Vor diesem Hintergrund ist der Ausbau des kombinierten Verkehrs ein wichtiges Ziel der Europäischen Union. Ihr im Jahr 2011 erschienenes Weißbuch zum Verkehr beinhaltet die Absicht bis zum Jahr 2030 rund 30 Prozent der heutigen Strecken des Güterverkehrs von der Straße auf andere Verkehrswege zu verschieben, bis zum Jahr 2050 sogar rund 50 Prozent (bezogen auf Werte von 2011). Gleichzeitig sollen Treibhausgasemissionen verursacht durch Transport innerhalb der EU bis 2050 um 60 Prozent gesenkt werden. Berechnungen der europäischen Statistikagentur Eurostat gehen davon aus, dass in 2017 bezogen auf die zurückgelegten Kilometer rund 41,2 Prozent des Gütertransportes von der Straße auf andere Verkehrswege verschoben werden können, bezogen auf das Transportvolumen allerdings nur 8,2 Prozent.

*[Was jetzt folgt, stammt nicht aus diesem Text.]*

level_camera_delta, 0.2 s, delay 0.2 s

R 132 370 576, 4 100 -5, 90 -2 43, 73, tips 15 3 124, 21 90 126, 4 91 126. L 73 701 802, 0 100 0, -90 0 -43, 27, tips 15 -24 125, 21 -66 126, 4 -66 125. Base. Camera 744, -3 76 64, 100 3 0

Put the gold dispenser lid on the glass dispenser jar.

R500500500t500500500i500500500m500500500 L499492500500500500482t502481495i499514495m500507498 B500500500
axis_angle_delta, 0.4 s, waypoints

Szenarien für die Entwicklung der Emissionen
EU-weit geht der Ausbau des Anteiles der Schiene am gesamten Güterverkehr nur langsam voran. Von 2006 bis 2017 konnten Finnland und Ungarn einen Anstieg von knapp über 0,5 Prozent vermelden, bei allen anderen Mitgliedsstaaten war der Anteil rückläufig oder konstant. Im EU-Durchschnitt lag der Anteil des Schienenverkehrs am Gütertransport bei 17,3 Prozent im Jahr 2017. In einem ambitionierten Szenario könnte dieser Anteil bis 2030 auf 32,6 Prozent (siehe Abbildung) und in einem sehr ambitionierten Szenario sogar auf 41,7 Prozent steigen.

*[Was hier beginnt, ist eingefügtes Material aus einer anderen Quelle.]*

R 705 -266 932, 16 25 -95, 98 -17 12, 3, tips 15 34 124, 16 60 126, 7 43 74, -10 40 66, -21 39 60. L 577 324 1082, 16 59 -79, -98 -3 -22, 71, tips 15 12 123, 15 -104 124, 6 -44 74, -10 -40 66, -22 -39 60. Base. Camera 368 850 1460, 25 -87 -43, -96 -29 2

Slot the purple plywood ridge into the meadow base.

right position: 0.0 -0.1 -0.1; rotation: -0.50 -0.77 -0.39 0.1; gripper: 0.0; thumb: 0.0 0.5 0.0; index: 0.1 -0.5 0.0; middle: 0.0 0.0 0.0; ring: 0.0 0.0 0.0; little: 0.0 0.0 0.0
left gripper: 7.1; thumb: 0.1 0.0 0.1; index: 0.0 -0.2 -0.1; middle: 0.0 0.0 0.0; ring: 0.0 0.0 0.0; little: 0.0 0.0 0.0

Abbildung: Erhöhung des Schienenanteils im Güterverkehr (ambitioniertes Modal Shift-Szenario)
<small>Quellen: Eurostat (2020); HWWI.</small>
Die damit verbundenen Emissionseinsparungen auf EU-Ebene summieren sich nach den Schätzungen des HWWI auf etwa 3,8 Millionen Tonnen CO2. In Bezug auf die aktuell über 1 Billion ausgestoßenen Tonnen CO2 verursacht durch den Transportsektor in der EU belaufen sich die Emissionseinsparungen durch den kombinierten Verkehr auf rund 1 Prozent. In der Tabelle sind die geschätzten Emissionsreduktionen auf Länderebene in Indexform dargestellt, wobei die EU-weiten Emissionen im Jahr 2017 als Referenzwert angesetzt wurden.

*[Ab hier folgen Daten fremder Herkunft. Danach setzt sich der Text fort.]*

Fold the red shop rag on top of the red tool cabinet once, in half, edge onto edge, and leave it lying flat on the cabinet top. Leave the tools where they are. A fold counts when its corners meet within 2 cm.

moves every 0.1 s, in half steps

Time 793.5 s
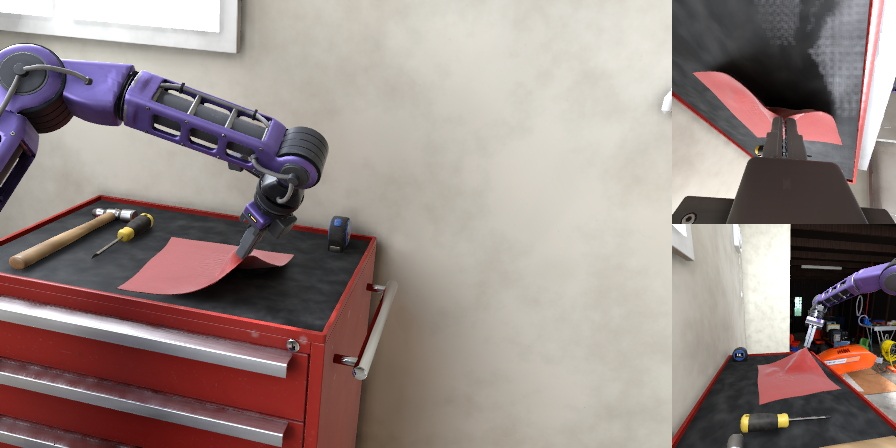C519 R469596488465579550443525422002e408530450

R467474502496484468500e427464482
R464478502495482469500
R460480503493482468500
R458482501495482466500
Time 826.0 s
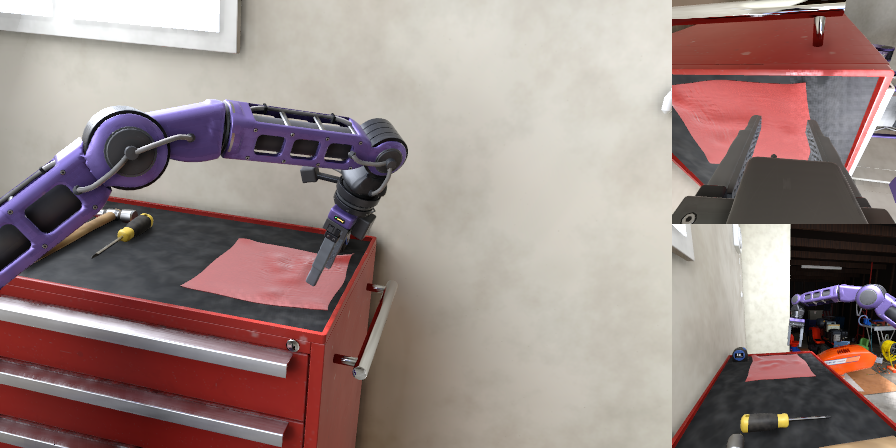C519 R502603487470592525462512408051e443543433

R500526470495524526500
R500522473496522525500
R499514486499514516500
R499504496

Tabelle: Index der Treibhausgasemissionen im Verkehrssektor nach Szenarien
<small>Quellen: Eurostat (2020); German Environmental Agency (2018); HWWI.</small>
Unsere szenariobasierten Projektionen zeigen insgesamt, dass eine Verlagerung des Güterverkehrs in der EU durch Modalverschiebungen die gesamten Treibhausgasemissionen des Verkehrssektors nicht signifikant senken kann. Selbst unter sehr optimistischen Modalverschiebungsszenarien und konstanten Gesamtfrachtvolumina würde die Emissionsreduzierung im Jahr 2030 nur 6,5 Prozent betragen (im Vergleich zu 2017).
Neben der weiteren Technologisierung des Verkehrs wie der Entwicklung neuer Antriebstechniken sind daher zugleich auf politischer Seite weitere Maßnahmen im Bereich der Kosteninternalisierung von Emissionen im Verkehrsbereich notwendig. Auch müssen technologieseitig vorhandene Potenziale zur Erhöhung der Kosteneffizienz multimodalen Transports gehoben werden. Insbesondere ein reibungsloser Übergang zwischen zwei Verkehrsträgern ist entscheidend für die effiziente Nutzung multimodalen Verkehrs. Daneben sind die langfristig wirkenden Trends mit ihren potenziell disruptiven Effekten im Auge zu behalten. Die Digitalisierung wird die Transportbranche weiter vorantreiben und die Wertschöpfungsketten mit ihren intermodalen Organisationsformen neugestalten (Jahn et al. 2018).